Ubuntu

[SRU] update to include stable fixes for OVS 1.4

Reported by dan wendlandt on 2012-07-06
14
This bug affects 1 person
Affects Status Importance Assigned to Milestone
openvswitch (Ubuntu)
Undecided
Unassigned
Precise
Medium
Adam Gandelman
Quantal
Undecided
Unassigned

Bug Description

[IMPACT]

 * ovs-vsswitchd crashes when processing IPv6 neighbor discovery packets with VLAN headers received in a tunnel configured with key=flow or in_key=flow.

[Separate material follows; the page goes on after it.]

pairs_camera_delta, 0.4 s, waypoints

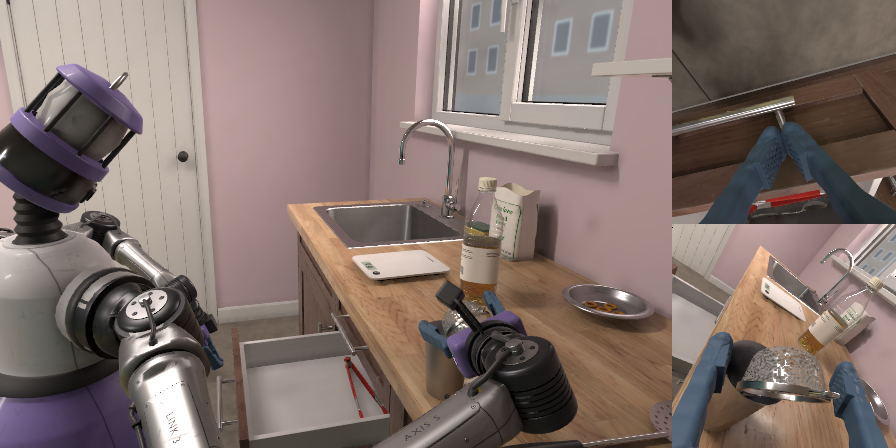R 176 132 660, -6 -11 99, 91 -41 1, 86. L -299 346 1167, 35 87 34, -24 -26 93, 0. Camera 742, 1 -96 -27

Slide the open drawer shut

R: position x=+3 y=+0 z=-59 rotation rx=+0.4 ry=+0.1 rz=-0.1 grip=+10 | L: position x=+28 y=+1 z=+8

 * This bug affects us from pushing a change to to the OpenStack Quantum project, which uses OVS on Ubuntu precise quite heavily.

[TESTCASE]

 * Install the current openvswitch package from precise (1.4.0) on two machines. Then, create tunnel ports between the two machines. Next attach a VM to each of the ovs_bridges and add flow table entries which cause traffic entering the bridge to be appended with a VLAN_ID and then output a tunnel port. When IPv6 neighbor discovery packets from the vm enter this port ovs-vswitchd will crash.

[Regression Potential]

 * None

[Other Info]
 * Patch: http://openvswitch.org/cgi-bin/gitweb.cgi?p=openvswitch;a=commitdiff_plain;h=11f84dce005dd14a374ab2ef5f8c25bcf8285a36;hp=776cf91b42f631b4929fffe8ddd2aa06b40ea24c
 * Mailing list discussion: http://openvswitch.org/pipermail/dev/2012-May/017249.html
 * Link to patch that exposes this issue in openstack Quantum: https://review.openstack.org/#/c/9416/

>> Original bug report <<

Hello,

I'm the lead of the OpenStack Quantum project, which uses OVS on Ubuntu precise quite heavily.

We have a bug fix for an issue in Quantum that necessarily triggers a bug in OVS 1.4.0 that has been fixed in the stable 1.4.2 release. We want to push our fix, but pushing it before precise has the corresponding OVS bugfix would cause many people to experience the OVS bug, which is actually worse than the bug we've fixed in Quantum.

Can we get precise upgraded to OVS 1.4.2?

If this isn't the right venue to request this, please point me to the right place.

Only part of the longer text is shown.